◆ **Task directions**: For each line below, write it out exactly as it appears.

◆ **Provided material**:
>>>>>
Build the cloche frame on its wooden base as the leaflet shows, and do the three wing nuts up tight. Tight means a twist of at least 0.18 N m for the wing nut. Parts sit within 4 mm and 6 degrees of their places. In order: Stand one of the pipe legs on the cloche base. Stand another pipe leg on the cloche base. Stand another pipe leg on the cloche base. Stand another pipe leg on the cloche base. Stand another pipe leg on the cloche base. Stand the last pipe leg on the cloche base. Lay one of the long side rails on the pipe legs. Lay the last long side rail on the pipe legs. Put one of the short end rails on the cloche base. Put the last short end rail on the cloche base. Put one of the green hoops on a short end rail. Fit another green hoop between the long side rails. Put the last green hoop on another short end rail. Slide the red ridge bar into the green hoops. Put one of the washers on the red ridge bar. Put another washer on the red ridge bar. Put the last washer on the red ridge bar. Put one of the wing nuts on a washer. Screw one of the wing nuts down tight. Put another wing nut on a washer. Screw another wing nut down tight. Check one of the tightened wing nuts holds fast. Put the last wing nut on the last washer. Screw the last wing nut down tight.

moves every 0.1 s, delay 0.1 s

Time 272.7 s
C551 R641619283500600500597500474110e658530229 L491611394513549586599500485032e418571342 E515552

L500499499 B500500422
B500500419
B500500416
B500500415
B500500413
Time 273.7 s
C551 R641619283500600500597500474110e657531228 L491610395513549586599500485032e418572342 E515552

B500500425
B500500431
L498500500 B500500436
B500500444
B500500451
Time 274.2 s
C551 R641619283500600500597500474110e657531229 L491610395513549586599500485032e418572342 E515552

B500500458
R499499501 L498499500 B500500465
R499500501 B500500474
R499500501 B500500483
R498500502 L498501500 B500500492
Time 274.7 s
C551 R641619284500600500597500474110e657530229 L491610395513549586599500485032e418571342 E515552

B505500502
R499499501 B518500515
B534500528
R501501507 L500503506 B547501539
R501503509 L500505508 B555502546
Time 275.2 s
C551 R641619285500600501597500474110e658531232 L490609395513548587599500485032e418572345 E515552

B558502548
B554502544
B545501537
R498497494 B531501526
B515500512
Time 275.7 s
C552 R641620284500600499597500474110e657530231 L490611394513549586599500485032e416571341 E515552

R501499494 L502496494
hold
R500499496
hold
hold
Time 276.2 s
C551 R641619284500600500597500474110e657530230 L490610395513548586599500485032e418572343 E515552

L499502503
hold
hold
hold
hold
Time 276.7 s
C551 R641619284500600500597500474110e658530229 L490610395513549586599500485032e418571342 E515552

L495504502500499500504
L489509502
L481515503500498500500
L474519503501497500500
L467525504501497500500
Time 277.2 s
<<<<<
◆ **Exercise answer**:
Build the cloche frame on its wooden base as the leaflet shows, and do the three wing nuts up tight. Tight means a twist of at least 0.18 N m for the wing nut. Parts sit within 4 mm and 6 degrees of their places. In order: Stand one of the pipe legs on the cloche base. Stand another pipe leg on the cloche base. Stand another pipe leg on the cloche base. Stand another pipe leg on the cloche base. Stand another pipe leg on the cloche base. Stand the last pipe leg on the cloche base. Lay one of the long side rails on the pipe legs. Lay the last long side rail on the pipe legs. Put one of the short end rails on the cloche base. Put the last short end rail on the cloche base. Put one of the green hoops on a short end rail. Fit another green hoop between the long side rails. Put the last green hoop on another short end rail. Slide the red ridge bar into the green hoops. Put one of the washers on the red ridge bar. Put another washer on the red ridge bar. Put the last washer on the red ridge bar. Put one of the wing nuts on a washer. Screw one of the wing nuts down tight. Put another wing nut on a washer. Screw another wing nut down tight. Check one of the tightened wing nuts holds fast. Put the last wing nut on the last washer. Screw the last wing nut down tight.

moves every 0.1 s, delay 0.1 s

Time 272.7 s
C551 R641619283500600500597500474110e658530229 L491611394513549586599500485032e418571342 E515552

L500499499 B500500422
B500500419
B500500416
B500500415
B500500413
Time 273.7 s
C551 R641619283500600500597500474110e657531228 L491610395513549586599500485032e418572342 E515552

B500500425
B500500431
L498500500 B500500436
B500500444
B500500451
Time 274.2 s
C551 R641619283500600500597500474110e657531229 L491610395513549586599500485032e418572342 E515552

B500500458
R499499501 L498499500 B500500465
R499500501 B500500474
R499500501 B500500483
R498500502 L498501500 B500500492
Time 274.7 s
C551 R641619284500600500597500474110e657530229 L491610395513549586599500485032e418571342 E515552

B505500502
R499499501 B518500515
B534500528
R501501507 L500503506 B547501539
R501503509 L500505508 B555502546
Time 275.2 s
C551 R641619285500600501597500474110e658531232 L490609395513548587599500485032e418572345 E515552

B558502548
B554502544
B545501537
R498497494 B531501526
B515500512
Time 275.7 s
C552 R641620284500600499597500474110e657530231 L490611394513549586599500485032e416571341 E515552

R501499494 L502496494
hold
R500499496
hold
hold
Time 276.2 s
C551 R641619284500600500597500474110e657530230 L490610395513548586599500485032e418572343 E515552

L499502503
hold
hold
hold
hold
Time 276.7 s
C551 R641619284500600500597500474110e658530229 L490610395513549586599500485032e418571342 E515552

L495504502500499500504
L489509502
L481515503500498500500
L474519503501497500500
L467525504501497500500
Time 277.2 s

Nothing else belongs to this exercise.